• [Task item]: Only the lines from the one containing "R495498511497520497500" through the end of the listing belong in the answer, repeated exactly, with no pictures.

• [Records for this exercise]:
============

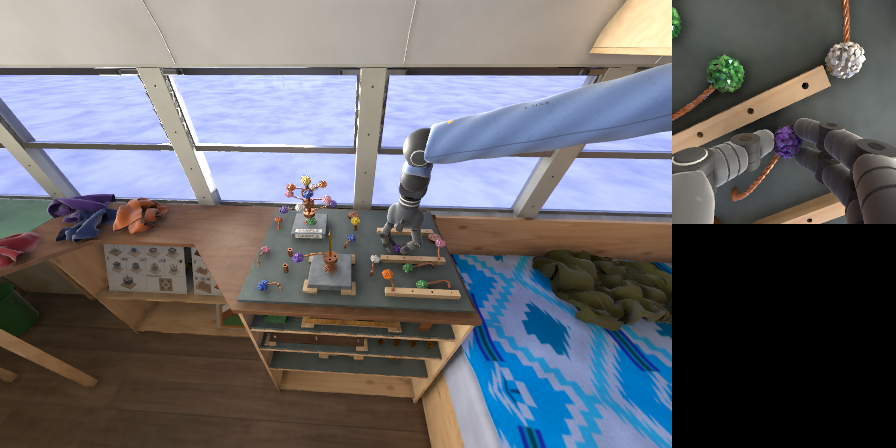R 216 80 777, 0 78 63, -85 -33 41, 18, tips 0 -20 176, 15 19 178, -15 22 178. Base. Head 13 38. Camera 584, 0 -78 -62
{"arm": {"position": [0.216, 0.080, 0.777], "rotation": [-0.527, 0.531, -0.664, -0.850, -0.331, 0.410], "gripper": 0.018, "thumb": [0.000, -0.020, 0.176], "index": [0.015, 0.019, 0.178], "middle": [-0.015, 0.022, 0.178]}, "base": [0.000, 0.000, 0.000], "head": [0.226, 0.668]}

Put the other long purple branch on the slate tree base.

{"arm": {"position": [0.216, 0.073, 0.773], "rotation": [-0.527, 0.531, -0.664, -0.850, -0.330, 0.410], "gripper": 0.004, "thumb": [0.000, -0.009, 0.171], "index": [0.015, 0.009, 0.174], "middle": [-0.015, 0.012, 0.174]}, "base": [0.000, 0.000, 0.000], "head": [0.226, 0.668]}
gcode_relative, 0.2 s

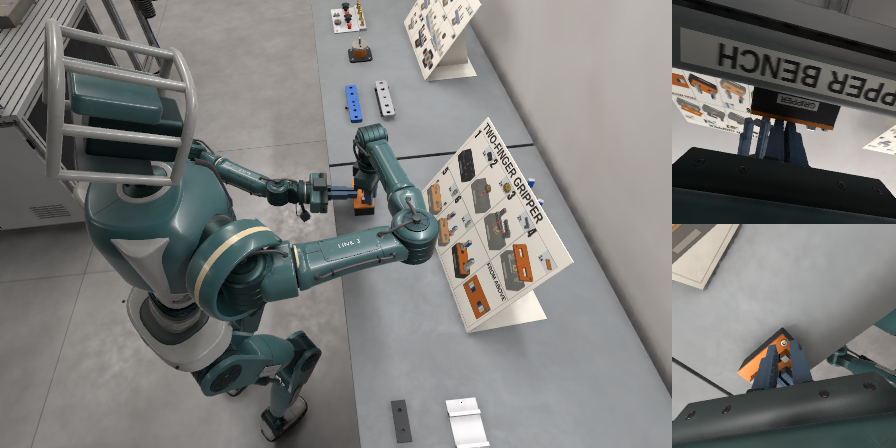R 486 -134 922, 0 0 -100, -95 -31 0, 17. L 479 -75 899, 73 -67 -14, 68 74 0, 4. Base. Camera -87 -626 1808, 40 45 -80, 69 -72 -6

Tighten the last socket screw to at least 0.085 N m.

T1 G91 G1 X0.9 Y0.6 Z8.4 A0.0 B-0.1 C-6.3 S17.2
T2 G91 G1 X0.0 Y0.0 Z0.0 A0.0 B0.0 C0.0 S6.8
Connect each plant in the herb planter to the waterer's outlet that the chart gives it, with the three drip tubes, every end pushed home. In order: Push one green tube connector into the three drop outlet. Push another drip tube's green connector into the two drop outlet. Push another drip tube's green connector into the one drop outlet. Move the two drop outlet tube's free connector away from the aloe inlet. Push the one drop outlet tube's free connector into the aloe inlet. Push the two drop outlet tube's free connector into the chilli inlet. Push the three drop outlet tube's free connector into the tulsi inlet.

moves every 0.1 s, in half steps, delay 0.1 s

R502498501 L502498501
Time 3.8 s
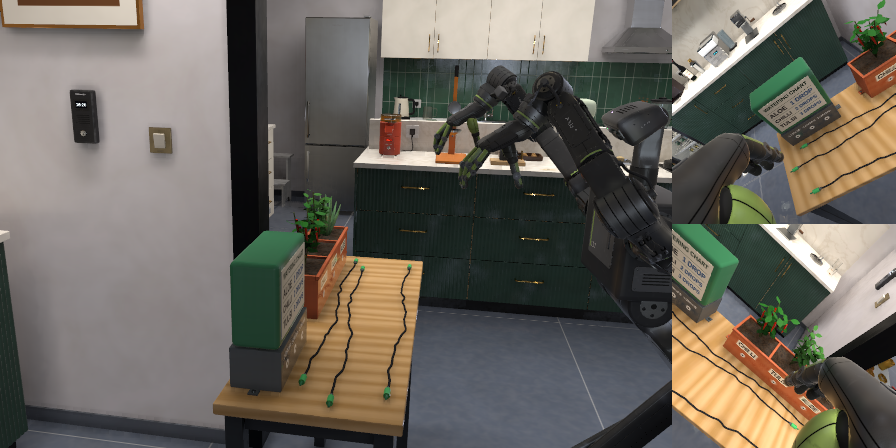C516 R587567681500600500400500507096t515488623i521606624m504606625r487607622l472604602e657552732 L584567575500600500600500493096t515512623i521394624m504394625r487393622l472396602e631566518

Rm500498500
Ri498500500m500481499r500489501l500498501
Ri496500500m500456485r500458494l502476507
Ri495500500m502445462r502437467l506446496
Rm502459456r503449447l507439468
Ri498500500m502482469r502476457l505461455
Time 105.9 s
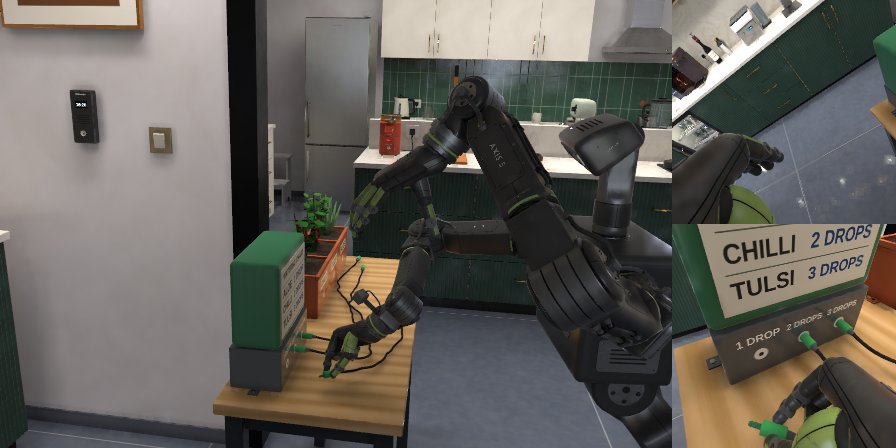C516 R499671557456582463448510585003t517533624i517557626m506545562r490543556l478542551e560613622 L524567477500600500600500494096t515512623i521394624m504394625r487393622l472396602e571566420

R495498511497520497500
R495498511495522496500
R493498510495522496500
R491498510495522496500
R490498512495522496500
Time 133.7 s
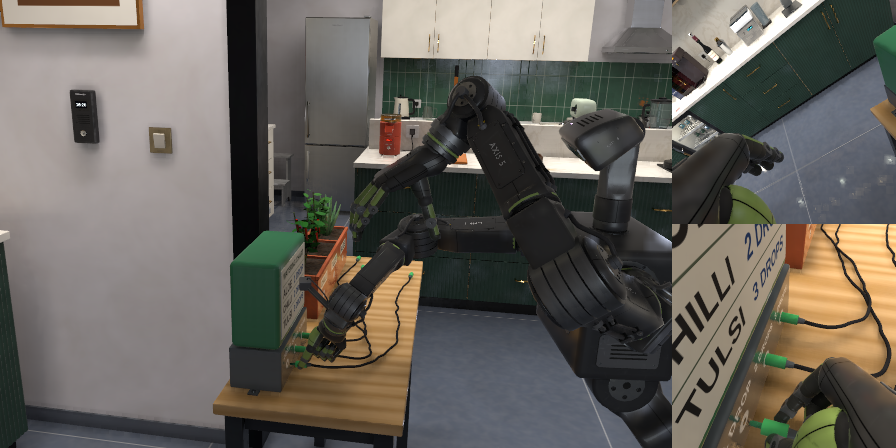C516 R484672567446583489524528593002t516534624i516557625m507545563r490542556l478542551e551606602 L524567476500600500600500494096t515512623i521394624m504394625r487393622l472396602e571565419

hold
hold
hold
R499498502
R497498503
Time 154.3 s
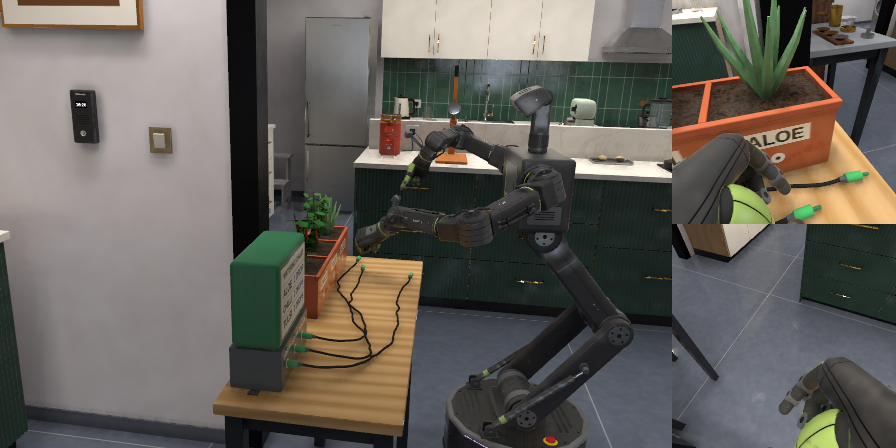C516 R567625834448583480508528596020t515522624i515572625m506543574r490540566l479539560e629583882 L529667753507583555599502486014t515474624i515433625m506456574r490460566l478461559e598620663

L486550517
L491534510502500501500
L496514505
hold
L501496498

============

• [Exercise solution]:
R495498511497520497500
R495498511495522496500
R493498510495522496500
R491498510495522496500
R490498512495522496500
Time 133.7 s
C516 R484672567446583489524528593002t516534624i516557625m507545563r490542556l478542551e551606602 L524567476500600500600500494096t515512623i521394624m504394625r487393622l472396602e571565419

hold
hold
hold
R499498502
R497498503
Time 154.3 s
C516 R567625834448583480508528596020t515522624i515572625m506543574r490540566l479539560e629583882 L529667753507583555599502486014t515474624i515433625m506456574r490460566l478461559e598620663

L486550517
L491534510502500501500
L496514505
hold
L501496498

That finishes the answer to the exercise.